What's the maximum value of Kullback-Leibler (KL) divergence

Question

I am going to use KL divergence in my python code and I got this tutorial.

On that tutorial, to implement KL divergence is quite simple.

kl = (model * np.log(model/actual)).sum()

As I understand, the probability distribution of model and actual should be <= 1.

My question is, what's the maximum bound/maximum possible value of k?. I need to know the maximum possible value of kl distance as for the maximum bound in my code.

Answer 1

Or even with the same support, when one distribution has a much fatter tail than the other.
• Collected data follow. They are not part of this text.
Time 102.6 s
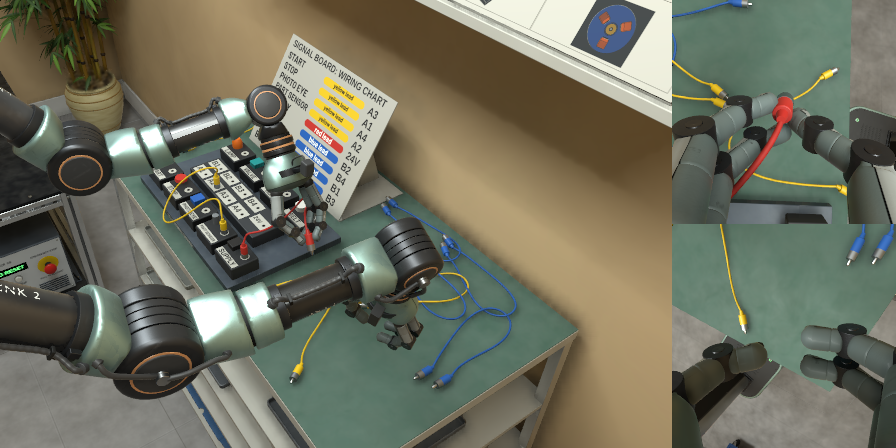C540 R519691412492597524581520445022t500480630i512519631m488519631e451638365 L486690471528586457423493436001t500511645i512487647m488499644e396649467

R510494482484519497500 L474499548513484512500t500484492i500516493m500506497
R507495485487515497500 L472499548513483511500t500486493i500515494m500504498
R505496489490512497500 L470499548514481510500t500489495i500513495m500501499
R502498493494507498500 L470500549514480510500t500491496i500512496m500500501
Take $$KL(P\vert\vert Q) = \int p(x)\log\left(\frac{p(x)}{q(x)}\right) \,\text{d}x$$ when $$p(x)=\overbrace{\frac{1}{\pi}\,\frac{1}{1+x^2}}^\text{Cauchy density}\qquad q(x)=\overbrace{\frac{1}{\sqrt{2\pi}}\,\exp\{-x^2/2\}}^\text{Normal density}$$ then $$KL(P\vert\vert Q) = \int \frac{1}{\pi}\,\frac{1}{1+x^2} \log p(x) \,\text{d}x + \int \frac{1}{\pi}\,\frac{1}{1+x^2} [\log(2\pi)/2+x^2/2]\,\text{d}x$$ and $$\int \frac{1}{\pi}\,\frac{1}{1+x^2} x^2/2\,\text{d}x=+\infty$$ There exist other distances that remain bounded such as

• the $L¹$ distance, equivalent to the total variation distance,
• the Wasserstein distances
• the Hellinger distance

Answer 2

For distributions which do not have the same support, KL divergence is not bounded. Look at the definition:

$$KL(P\vert\vert Q) = \int_{-\infty}^{\infty} p(x)\ln\left(\frac{p(x)}{q(x)}\right) dx$$

if P and Q have not the same support, there exists some point $x'$ where $p(x') \neq 0$ and $q(x') = 0$, making KL go to infinity. This is also applicable for discrete distributions, which is your case.
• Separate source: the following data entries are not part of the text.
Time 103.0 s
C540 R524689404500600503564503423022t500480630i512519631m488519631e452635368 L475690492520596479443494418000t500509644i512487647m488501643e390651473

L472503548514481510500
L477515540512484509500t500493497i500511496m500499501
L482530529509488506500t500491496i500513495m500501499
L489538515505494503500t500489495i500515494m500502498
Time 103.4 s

Edit: Maybe a better choice to measure divergence between probability distributions would be the so called Wasserstein distance which is a metric and has better properties than KL divergence. It has become quite popular due to its applications in deep-learning (see WGAN networks)

Answer 3

To add to the excellent answers by Carlos and Xi'an, it is also interesting to note that a sufficient condition for the KL divergence to be finite is for both random variables to have the same compact support, and for the reference density to be bounded. This result also establishes an implicit bound for the maximum of the KL divergence (see theorem and proof below).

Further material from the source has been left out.